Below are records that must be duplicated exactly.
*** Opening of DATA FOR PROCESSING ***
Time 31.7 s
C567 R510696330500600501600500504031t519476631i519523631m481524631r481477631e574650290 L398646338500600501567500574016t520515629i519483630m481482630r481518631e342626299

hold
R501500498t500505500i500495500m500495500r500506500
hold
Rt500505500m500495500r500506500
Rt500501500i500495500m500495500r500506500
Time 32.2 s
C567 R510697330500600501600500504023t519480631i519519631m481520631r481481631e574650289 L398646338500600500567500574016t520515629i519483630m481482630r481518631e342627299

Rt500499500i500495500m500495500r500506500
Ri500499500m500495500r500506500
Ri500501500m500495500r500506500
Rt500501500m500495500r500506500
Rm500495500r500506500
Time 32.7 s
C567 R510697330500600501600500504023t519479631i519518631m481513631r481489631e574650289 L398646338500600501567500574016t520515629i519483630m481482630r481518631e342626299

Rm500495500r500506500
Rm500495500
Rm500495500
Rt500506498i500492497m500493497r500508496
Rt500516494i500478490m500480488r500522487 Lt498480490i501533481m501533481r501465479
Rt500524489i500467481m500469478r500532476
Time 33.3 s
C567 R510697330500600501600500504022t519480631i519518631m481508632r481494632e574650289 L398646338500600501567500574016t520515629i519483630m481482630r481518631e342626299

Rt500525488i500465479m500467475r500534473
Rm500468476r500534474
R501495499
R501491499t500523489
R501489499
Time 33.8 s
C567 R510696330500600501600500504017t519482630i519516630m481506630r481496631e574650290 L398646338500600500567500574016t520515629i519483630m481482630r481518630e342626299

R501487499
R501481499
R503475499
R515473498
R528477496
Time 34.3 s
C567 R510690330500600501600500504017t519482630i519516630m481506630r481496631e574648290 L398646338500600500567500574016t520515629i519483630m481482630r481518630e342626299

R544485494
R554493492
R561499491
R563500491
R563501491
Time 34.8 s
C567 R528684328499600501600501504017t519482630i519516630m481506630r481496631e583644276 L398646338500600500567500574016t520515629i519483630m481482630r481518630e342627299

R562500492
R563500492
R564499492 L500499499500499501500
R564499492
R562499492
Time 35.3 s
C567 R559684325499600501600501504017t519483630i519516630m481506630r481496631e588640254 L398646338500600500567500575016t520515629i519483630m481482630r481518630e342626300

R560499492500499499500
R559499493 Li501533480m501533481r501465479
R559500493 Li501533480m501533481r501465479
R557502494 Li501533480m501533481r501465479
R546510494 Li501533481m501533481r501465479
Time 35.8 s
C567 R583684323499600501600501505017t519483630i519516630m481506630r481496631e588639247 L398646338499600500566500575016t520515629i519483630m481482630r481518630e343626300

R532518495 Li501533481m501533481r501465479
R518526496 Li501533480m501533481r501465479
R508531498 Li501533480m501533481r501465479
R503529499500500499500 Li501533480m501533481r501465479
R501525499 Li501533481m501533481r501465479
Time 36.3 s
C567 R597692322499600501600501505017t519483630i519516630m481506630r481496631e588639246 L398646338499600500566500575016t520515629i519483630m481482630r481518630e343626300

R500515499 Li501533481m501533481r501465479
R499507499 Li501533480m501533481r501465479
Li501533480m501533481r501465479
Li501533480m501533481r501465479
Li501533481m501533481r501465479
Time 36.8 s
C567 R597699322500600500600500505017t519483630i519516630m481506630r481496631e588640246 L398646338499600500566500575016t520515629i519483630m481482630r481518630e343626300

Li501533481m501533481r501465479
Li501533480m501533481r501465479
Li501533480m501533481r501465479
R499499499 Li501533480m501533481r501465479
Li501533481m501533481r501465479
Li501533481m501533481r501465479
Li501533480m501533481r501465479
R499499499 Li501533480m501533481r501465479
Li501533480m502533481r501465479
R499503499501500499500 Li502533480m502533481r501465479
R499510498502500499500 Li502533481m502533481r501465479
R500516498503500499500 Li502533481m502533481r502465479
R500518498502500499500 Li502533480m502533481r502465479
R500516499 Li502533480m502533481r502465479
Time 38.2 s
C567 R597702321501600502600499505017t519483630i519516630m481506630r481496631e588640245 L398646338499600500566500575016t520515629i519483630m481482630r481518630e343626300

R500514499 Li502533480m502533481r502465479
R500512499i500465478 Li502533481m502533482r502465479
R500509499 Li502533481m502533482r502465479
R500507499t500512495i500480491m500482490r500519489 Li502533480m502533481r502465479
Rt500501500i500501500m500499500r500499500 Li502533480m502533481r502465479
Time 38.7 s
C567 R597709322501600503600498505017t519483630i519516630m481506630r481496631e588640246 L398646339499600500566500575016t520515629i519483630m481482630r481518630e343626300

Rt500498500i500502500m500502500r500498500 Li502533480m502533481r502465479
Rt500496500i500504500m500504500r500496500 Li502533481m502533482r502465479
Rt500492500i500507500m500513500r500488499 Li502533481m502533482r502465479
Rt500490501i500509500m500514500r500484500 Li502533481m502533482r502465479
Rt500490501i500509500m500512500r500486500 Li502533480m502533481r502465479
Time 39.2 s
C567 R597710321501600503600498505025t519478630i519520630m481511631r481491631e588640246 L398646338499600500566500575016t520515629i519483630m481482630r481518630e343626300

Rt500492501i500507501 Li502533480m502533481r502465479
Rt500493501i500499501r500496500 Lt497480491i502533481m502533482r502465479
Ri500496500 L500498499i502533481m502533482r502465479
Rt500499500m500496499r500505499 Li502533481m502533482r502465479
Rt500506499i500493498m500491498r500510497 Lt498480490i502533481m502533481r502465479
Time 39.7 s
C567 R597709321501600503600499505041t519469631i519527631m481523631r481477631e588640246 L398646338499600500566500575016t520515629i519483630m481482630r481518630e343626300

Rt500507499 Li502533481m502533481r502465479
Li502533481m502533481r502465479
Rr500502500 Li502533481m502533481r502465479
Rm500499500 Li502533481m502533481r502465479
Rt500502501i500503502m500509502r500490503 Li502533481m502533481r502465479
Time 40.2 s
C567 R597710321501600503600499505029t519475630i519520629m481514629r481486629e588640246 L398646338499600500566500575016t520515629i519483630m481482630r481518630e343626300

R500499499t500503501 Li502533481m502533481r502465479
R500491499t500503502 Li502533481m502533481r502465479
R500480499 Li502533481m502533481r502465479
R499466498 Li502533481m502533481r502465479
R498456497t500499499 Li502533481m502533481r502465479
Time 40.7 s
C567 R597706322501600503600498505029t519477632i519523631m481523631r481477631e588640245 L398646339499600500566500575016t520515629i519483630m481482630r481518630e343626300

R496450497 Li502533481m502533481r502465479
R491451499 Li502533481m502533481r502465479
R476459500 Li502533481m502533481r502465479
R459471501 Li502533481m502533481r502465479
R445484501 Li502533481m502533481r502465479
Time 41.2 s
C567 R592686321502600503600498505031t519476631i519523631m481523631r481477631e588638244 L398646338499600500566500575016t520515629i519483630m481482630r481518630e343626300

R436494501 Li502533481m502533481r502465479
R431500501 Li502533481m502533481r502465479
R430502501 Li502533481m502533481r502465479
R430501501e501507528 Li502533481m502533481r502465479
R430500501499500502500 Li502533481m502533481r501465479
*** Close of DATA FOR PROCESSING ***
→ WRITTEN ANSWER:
Time 31.7 s
C567 R510696330500600501600500504031t519476631i519523631m481524631r481477631e574650290 L398646338500600501567500574016t520515629i519483630m481482630r481518631e342626299

hold
R501500498t500505500i500495500m500495500r500506500
hold
Rt500505500m500495500r500506500
Rt500501500i500495500m500495500r500506500
Time 32.2 s
C567 R510697330500600501600500504023t519480631i519519631m481520631r481481631e574650289 L398646338500600500567500574016t520515629i519483630m481482630r481518631e342627299

Rt500499500i500495500m500495500r500506500
Ri500499500m500495500r500506500
Ri500501500m500495500r500506500
Rt500501500m500495500r500506500
Rm500495500r500506500
Time 32.7 s
C567 R510697330500600501600500504023t519479631i519518631m481513631r481489631e574650289 L398646338500600501567500574016t520515629i519483630m481482630r481518631e342626299

Rm500495500r500506500
Rm500495500
Rm500495500
Rt500506498i500492497m500493497r500508496
Rt500516494i500478490m500480488r500522487 Lt498480490i501533481m501533481r501465479
Rt500524489i500467481m500469478r500532476
Time 33.3 s
C567 R510697330500600501600500504022t519480631i519518631m481508632r481494632e574650289 L398646338500600501567500574016t520515629i519483630m481482630r481518631e342626299

Rt500525488i500465479m500467475r500534473
Rm500468476r500534474
R501495499
R501491499t500523489
R501489499
Time 33.8 s
C567 R510696330500600501600500504017t519482630i519516630m481506630r481496631e574650290 L398646338500600500567500574016t520515629i519483630m481482630r481518630e342626299

R501487499
R501481499
R503475499
R515473498
R528477496
Time 34.3 s
C567 R510690330500600501600500504017t519482630i519516630m481506630r481496631e574648290 L398646338500600500567500574016t520515629i519483630m481482630r481518630e342626299

R544485494
R554493492
R561499491
R563500491
R563501491
Time 34.8 s
C567 R528684328499600501600501504017t519482630i519516630m481506630r481496631e583644276 L398646338500600500567500574016t520515629i519483630m481482630r481518630e342627299

R562500492
R563500492
R564499492 L500499499500499501500
R564499492
R562499492
Time 35.3 s
C567 R559684325499600501600501504017t519483630i519516630m481506630r481496631e588640254 L398646338500600500567500575016t520515629i519483630m481482630r481518630e342626300

R560499492500499499500
R559499493 Li501533480m501533481r501465479
R559500493 Li501533480m501533481r501465479
R557502494 Li501533480m501533481r501465479
R546510494 Li501533481m501533481r501465479
Time 35.8 s
C567 R583684323499600501600501505017t519483630i519516630m481506630r481496631e588639247 L398646338499600500566500575016t520515629i519483630m481482630r481518630e343626300

R532518495 Li501533481m501533481r501465479
R518526496 Li501533480m501533481r501465479
R508531498 Li501533480m501533481r501465479
R503529499500500499500 Li501533480m501533481r501465479
R501525499 Li501533481m501533481r501465479
Time 36.3 s
C567 R597692322499600501600501505017t519483630i519516630m481506630r481496631e588639246 L398646338499600500566500575016t520515629i519483630m481482630r481518630e343626300

R500515499 Li501533481m501533481r501465479
R499507499 Li501533480m501533481r501465479
Li501533480m501533481r501465479
Li501533480m501533481r501465479
Li501533481m501533481r501465479
Time 36.8 s
C567 R597699322500600500600500505017t519483630i519516630m481506630r481496631e588640246 L398646338499600500566500575016t520515629i519483630m481482630r481518630e343626300

Li501533481m501533481r501465479
Li501533480m501533481r501465479
Li501533480m501533481r501465479
R499499499 Li501533480m501533481r501465479
Li501533481m501533481r501465479
Li501533481m501533481r501465479
Li501533480m501533481r501465479
R499499499 Li501533480m501533481r501465479
Li501533480m502533481r501465479
R499503499501500499500 Li502533480m502533481r501465479
R499510498502500499500 Li502533481m502533481r501465479
R500516498503500499500 Li502533481m502533481r502465479
R500518498502500499500 Li502533480m502533481r502465479
R500516499 Li502533480m502533481r502465479
Time 38.2 s
C567 R597702321501600502600499505017t519483630i519516630m481506630r481496631e588640245 L398646338499600500566500575016t520515629i519483630m481482630r481518630e343626300

R500514499 Li502533480m502533481r502465479
R500512499i500465478 Li502533481m502533482r502465479
R500509499 Li502533481m502533482r502465479
R500507499t500512495i500480491m500482490r500519489 Li502533480m502533481r502465479
Rt500501500i500501500m500499500r500499500 Li502533480m502533481r502465479
Time 38.7 s
C567 R597709322501600503600498505017t519483630i519516630m481506630r481496631e588640246 L398646339499600500566500575016t520515629i519483630m481482630r481518630e343626300

Rt500498500i500502500m500502500r500498500 Li502533480m502533481r502465479
Rt500496500i500504500m500504500r500496500 Li502533481m502533482r502465479
Rt500492500i500507500m500513500r500488499 Li502533481m502533482r502465479
Rt500490501i500509500m500514500r500484500 Li502533481m502533482r502465479
Rt500490501i500509500m500512500r500486500 Li502533480m502533481r502465479
Time 39.2 s
C567 R597710321501600503600498505025t519478630i519520630m481511631r481491631e588640246 L398646338499600500566500575016t520515629i519483630m481482630r481518630e343626300

Rt500492501i500507501 Li502533480m502533481r502465479
Rt500493501i500499501r500496500 Lt497480491i502533481m502533482r502465479
Ri500496500 L500498499i502533481m502533482r502465479
Rt500499500m500496499r500505499 Li502533481m502533482r502465479
Rt500506499i500493498m500491498r500510497 Lt498480490i502533481m502533481r502465479
Time 39.7 s
C567 R597709321501600503600499505041t519469631i519527631m481523631r481477631e588640246 L398646338499600500566500575016t520515629i519483630m481482630r481518630e343626300

Rt500507499 Li502533481m502533481r502465479
Li502533481m502533481r502465479
Rr500502500 Li502533481m502533481r502465479
Rm500499500 Li502533481m502533481r502465479
Rt500502501i500503502m500509502r500490503 Li502533481m502533481r502465479
Time 40.2 s
C567 R597710321501600503600499505029t519475630i519520629m481514629r481486629e588640246 L398646338499600500566500575016t520515629i519483630m481482630r481518630e343626300

R500499499t500503501 Li502533481m502533481r502465479
R500491499t500503502 Li502533481m502533481r502465479
R500480499 Li502533481m502533481r502465479
R499466498 Li502533481m502533481r502465479
R498456497t500499499 Li502533481m502533481r502465479
Time 40.7 s
C567 R597706322501600503600498505029t519477632i519523631m481523631r481477631e588640245 L398646339499600500566500575016t520515629i519483630m481482630r481518630e343626300

R496450497 Li502533481m502533481r502465479
R491451499 Li502533481m502533481r502465479
R476459500 Li502533481m502533481r502465479
R459471501 Li502533481m502533481r502465479
R445484501 Li502533481m502533481r502465479
Time 41.2 s
C567 R592686321502600503600498505031t519476631i519523631m481523631r481477631e588638244 L398646338499600500566500575016t520515629i519483630m481482630r481518630e343626300

R436494501 Li502533481m502533481r502465479
R431500501 Li502533481m502533481r502465479
R430502501 Li502533481m502533481r502465479
R430501501e501507528 Li502533481m502533481r502465479
R430500501499500502500 Li502533481m502533481r501465479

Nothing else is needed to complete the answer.